In this context, the danger that assisted dying will become a de facto cost-saving measure, by allowing vulnerable people with expensive needs to be culled from the population, appears obvious. Pugin’s bleak vision of the workhouse looks all too relevant when we consider that, in Canada, there are numerous cases of “medical assistance in dying” being offered, or encouraged, for those who can’t afford a decent standard of life, even as state officials tally the “net cost reduction” in healthcare spending.
What then should we make of Pugin’s model for the ideal poorhouse, a bucolic almonry with religious buildings, dutiful monks, generous lodgings and well-fed paupers? I don’t think we need to endorse Catholic theocracy to appreciate the point of this contrast. The “ancient poor house” represents a society whose spiritual orientation engenders a sense of collective responsibility towards the poor.

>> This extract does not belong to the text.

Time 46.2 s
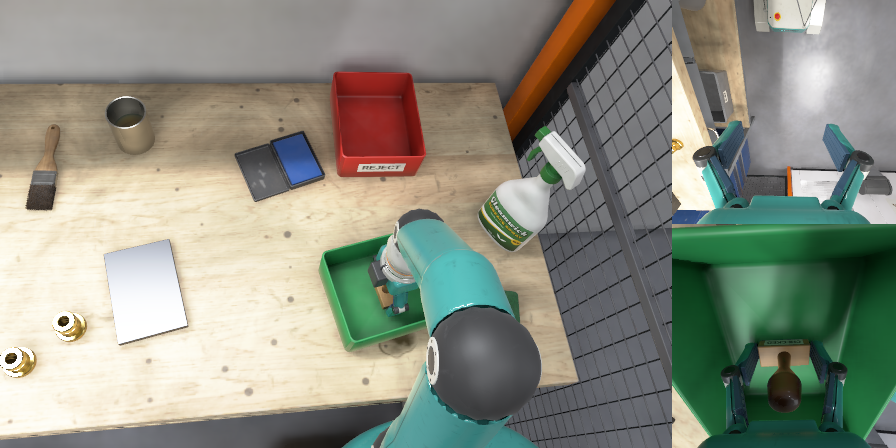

As such, it implies that Kempthorne’s brutal workhouses are the result not just of utilitarian logic, but of a more general lack of responsibility, which stems from the liberal principle that individuals should pursue their own happiness and self-interest.
This too remains relevant today. In certain historical conditions, giving a broad scope to individual autonomy probably does produce the greatest happiness for the greatest number; but it inevitably erodes social bonds, undermining support for the vulnerable. Since Pugin’s time, the solution has increasingly been to outsource that support to the state. This too can work well. An effective welfare system, using the impersonal tools of money and bureaucracy, can extend a measure of independence even to the destitute. No monks needed.
The problem arises when that system does not work effectively. Then we could be left in a situation where, prioritising personal autonomy on the one hand and impersonal efficiency on the other, we are no longer capable of handling our interpersonal responsibilities in a decent, civilised way. Hence the all-too-plausible prospect of a state that not only nudges the vulnerable towards an “assisted death,” but celebrates the process as an expression of the victim’s freedom.